9.1. Tracing a variable
UDB allows
you to trace one or more variables during the execution
of the program. The tracer can be enabled and/or disabled at any point of the
program's execution. It traces every value that the traced variable ever
had combined with information about the file name, the line number, and the
procedure name. You do not have to wait until the execution is complete in order
to query about the traced information, you can investigate the traced
information at any point of the execution.
trace variable
If this command is applied while the program
is stopped for any reason, the tracer considers that variable
"variable" as local variable in the current procedure, otherwise the tracer
assumes that the variable "variable"
is global and traces it during the rest of the execution.
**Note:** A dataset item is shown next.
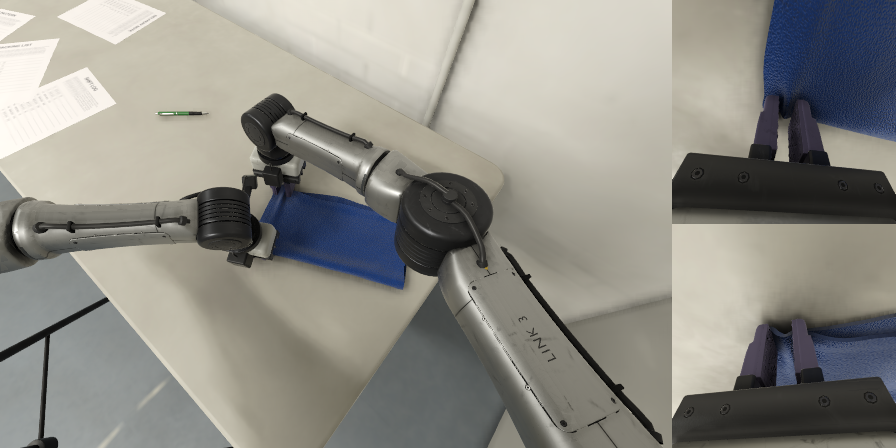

It sets a trace point
on that variable "variable" to trace every value
assigned to it combined with information consists of the file name, the line
number, and the procedure name where that value is assigned.
trace variable procedure
This exactly same as "trace variable" command but the tracer here does not
have to guess the scope of the traced variable "variable" since the procedure is
provided in the command. It sets a trace point on that variable "variable"
to trace every value assigned to it combined with information consists of the
file name, the line number, and the procedure name where that value is assigned.
enable
-trace
variable
If this command is applied while the program
is stopped for any reason, the tracer considers that variable
"variable" as local variable in current procedure, otherwise the tracer
assumes that the variable "variable"
is global and traces it during the rest of the execution. Enables the tracer on that variable
"variable", if that was at any break point
during the program execution; the tracer will assume the variable
"variable" is local to
the current procedure that the break point is on, otherwise it will
assume the "variable" is a global variable and trace it in the whole program.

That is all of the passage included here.